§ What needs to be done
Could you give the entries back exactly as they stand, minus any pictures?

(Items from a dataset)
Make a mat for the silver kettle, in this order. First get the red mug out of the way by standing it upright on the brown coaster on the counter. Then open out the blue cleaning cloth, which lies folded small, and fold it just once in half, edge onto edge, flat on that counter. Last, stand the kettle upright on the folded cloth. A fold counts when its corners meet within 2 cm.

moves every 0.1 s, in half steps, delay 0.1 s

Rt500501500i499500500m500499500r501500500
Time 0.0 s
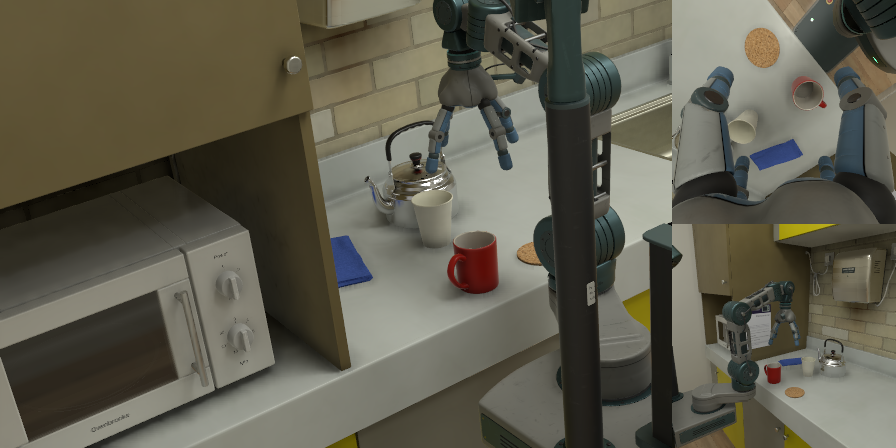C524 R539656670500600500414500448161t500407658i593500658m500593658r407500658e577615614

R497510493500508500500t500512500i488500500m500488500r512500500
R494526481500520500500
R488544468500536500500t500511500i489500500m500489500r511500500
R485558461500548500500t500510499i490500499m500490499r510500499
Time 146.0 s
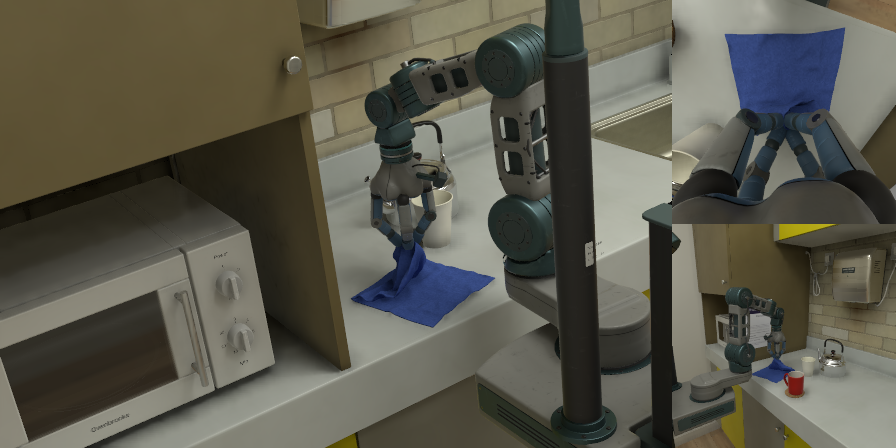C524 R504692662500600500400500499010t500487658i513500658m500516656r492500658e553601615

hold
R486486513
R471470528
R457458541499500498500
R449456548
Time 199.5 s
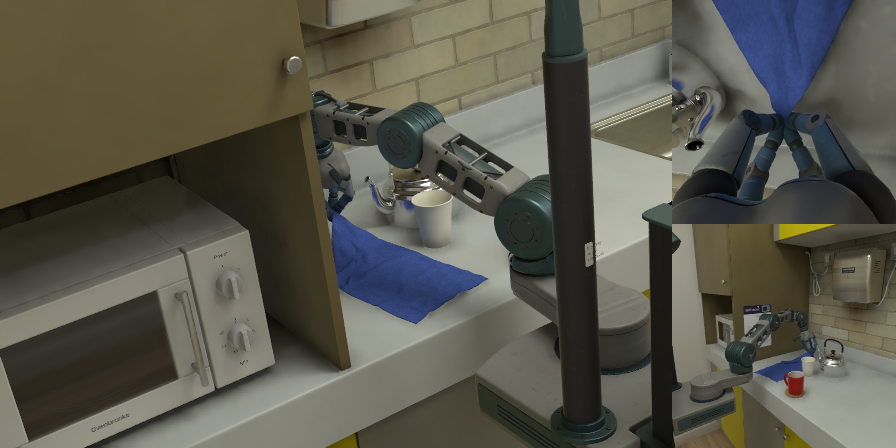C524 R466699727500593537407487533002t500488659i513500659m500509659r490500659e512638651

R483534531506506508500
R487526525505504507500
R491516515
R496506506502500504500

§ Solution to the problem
Make a mat for the silver kettle, in this order. First get the red mug out of the way by standing it upright on the brown coaster on the counter. Then open out the blue cleaning cloth, which lies folded small, and fold it just once in half, edge onto edge, flat on that counter. Last, stand the kettle upright on the folded cloth. A fold counts when its corners meet within 2 cm.

moves every 0.1 s, in half steps, delay 0.1 s

Rt500501500i499500500m500499500r501500500
Time 0.0 s
C524 R539656670500600500414500448161t500407658i593500658m500593658r407500658e577615614

R497510493500508500500t500512500i488500500m500488500r512500500
R494526481500520500500
R488544468500536500500t500511500i489500500m500489500r511500500
R485558461500548500500t500510499i490500499m500490499r510500499
Time 146.0 s
C524 R504692662500600500400500499010t500487658i513500658m500516656r492500658e553601615

hold
R486486513
R471470528
R457458541499500498500
R449456548
Time 199.5 s
C524 R466699727500593537407487533002t500488659i513500659m500509659r490500659e512638651

R483534531506506508500
R487526525505504507500
R491516515
R496506506502500504500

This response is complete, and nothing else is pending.